Here, the brake switch S6 or S
7, if it is detected that the brake pedal 12 is depressed, the brake control is forcibly stopped by the interrupt processing for the flow chart.

Although the embodiment has been described above, the slip value is calculated not as the difference between the drive wheel and the driven wheel, but as a ratio, for example, as the drive wheel speed / driven wheel speed, or (drive wheel speed-driven wheel speed). ) / Driven wheel speed.
The brake fluid pressure for the brake control is the same as that of the booster 11.
Alternatively, it may be generated by a dedicated pump without using.

[Brief description of the drawings]

FIG. 1 is an overall system diagram showing an example of a vehicle to which the present invention is applied.

FIG. 2 is a sectional view showing a main part of the brake booster.

FIG. 3 is a diagram showing an input and output relationship with respect to a control unit.

FIG. 4 is a time chart schematically showing a control example of the present invention.

FIG. 5 is a flowchart showing a control example of the present invention.

FIG. 6 is a flowchart showing a control example of the present invention.

FIG. 7 is a flowchart showing a control example of the present invention.

FIG. 8 is a flowchart showing a control example of the present invention.

[Explanation of symbols]

 Reference Signs List 1FL, 1FR Front wheel (drive wheel) 1RL, 1RR Rear wheel (driven wheel) 2 Engine 7FL-7RR Brake 8 Master cylinder 9 Torque adjustment means 11 Brake booster (power booster) 12 Brake pedal 15L, 15R Hydraulic pressure adjusting valve 16L, 16R On-off valve 38 Switching valve (switching between negative pressure supply and atmospheric pressure supply) U Control unit S1 to S4 Wheel speed sensor S8 Engine speed sensor

Continuation of front page (72) Inventor Haruki Yata 3-1 Shinchi, Fuchu-cho, Aki-gun, Hiroshima Mazda Co., Ltd. (72) Inventor Chizumi 3-1 Shinchi, Fuchu-cho, Aki-gun, Hiroshima Mazda Co., Ltd. (56) References JP-A-2-151537 (JP, A) JP-A-1-186453 (JP, A) JP-A-60-197434 (JP, A) JP-A-63-113131 (JP, A) JP-A-1-170725 (JP, A) JP-A-3-70638 (JP, A) JP-A-60-215434 (JP, A) JP-A-63-263248 (JP, A) (58) (Int.Cl. ⁶ , DB name) B60K 41/20 F02D 29/02 311 F02D 45/00 314 F02D 45/00 345

Claims (3)

(57) [Claims] 1. A torque adjusting means for adjusting a torque applied to a driving wheel, a first detecting means for detecting a vehicle acceleration, a second detecting means for detecting a rate of change of an engine speed, and a change in a driving wheel speed.
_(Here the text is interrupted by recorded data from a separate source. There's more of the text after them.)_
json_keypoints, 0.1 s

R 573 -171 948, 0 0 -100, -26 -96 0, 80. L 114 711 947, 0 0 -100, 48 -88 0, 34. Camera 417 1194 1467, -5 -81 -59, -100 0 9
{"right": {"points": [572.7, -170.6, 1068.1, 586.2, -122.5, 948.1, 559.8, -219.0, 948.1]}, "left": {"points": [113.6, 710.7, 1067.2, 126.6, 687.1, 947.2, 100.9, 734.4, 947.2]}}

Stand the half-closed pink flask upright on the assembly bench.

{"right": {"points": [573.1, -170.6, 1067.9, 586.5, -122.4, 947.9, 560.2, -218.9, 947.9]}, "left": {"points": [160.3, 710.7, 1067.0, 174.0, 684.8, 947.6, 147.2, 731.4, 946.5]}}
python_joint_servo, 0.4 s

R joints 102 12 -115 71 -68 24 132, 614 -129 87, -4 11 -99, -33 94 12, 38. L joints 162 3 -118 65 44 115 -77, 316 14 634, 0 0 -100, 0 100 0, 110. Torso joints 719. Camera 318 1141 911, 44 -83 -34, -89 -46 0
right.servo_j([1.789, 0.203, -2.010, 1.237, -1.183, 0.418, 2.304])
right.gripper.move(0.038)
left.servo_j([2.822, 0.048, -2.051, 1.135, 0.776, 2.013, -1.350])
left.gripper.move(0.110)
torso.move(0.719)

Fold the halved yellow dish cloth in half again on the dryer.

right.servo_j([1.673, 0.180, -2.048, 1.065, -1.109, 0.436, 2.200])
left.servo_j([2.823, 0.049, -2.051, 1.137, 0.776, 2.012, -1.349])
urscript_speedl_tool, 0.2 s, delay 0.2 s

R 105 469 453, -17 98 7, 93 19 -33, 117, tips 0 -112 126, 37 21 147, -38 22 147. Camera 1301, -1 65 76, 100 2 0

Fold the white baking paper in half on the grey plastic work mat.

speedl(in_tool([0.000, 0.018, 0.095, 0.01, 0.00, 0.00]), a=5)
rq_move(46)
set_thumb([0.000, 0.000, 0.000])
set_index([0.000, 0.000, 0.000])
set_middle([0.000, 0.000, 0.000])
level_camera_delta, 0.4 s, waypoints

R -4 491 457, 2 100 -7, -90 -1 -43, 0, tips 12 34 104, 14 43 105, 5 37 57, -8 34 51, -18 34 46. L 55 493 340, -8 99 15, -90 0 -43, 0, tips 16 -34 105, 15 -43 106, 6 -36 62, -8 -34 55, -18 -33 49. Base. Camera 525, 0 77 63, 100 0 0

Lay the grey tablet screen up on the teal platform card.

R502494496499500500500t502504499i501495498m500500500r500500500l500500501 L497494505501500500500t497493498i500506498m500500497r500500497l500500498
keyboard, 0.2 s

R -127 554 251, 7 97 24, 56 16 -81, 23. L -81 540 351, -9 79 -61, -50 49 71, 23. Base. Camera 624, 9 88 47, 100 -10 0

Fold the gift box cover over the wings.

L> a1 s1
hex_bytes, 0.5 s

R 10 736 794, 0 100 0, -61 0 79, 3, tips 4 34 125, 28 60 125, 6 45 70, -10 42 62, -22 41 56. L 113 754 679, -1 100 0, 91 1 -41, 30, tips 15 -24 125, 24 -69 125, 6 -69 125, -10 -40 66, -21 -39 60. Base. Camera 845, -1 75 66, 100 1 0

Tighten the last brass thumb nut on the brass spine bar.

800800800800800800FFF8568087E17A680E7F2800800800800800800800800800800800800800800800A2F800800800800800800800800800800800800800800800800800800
A third detecting means for detecting a rate, a vehicle body acceleration detected by the first detecting means, a change rate of an engine speed detected by the second detecting means, and a drive detected by the third detecting means. Based on the rate of change of the wheel speed, based on spin determination means for determining whether or not a spin that requires slip control of the drive wheel has occurred, and when the determination means has determined that a spin has occurred on the drive wheel. A slip control device that is activated and controls the torque adjusting device to reduce the torque applied to the drive wheels. 2. A first threshold value according to claim 1, wherein said spin determination means sets a first threshold value for an engine speed change rate based on a vehicle acceleration detected by said first detection means. Setting means, second threshold value setting means for setting a second threshold value for the drive wheel speed change rate based on the vehicle body acceleration detected by the first detection means, and detection by the second detection means. A first determining means for determining whether or not a change rate of the engine speed is greater than the first threshold value; and a drive wheel speed change rate detected by the third detecting means is a second threshold value. Second determination means for determining whether the value is greater than a value, and third determination for determining whether or not spin has occurred in the drive wheel according to the determination results of the first and second determination means. And means. 3. The method according to claim 2, wherein said slip control means controls the torque adjusting means so that an actual slip value of the drive wheel becomes a predetermined target value.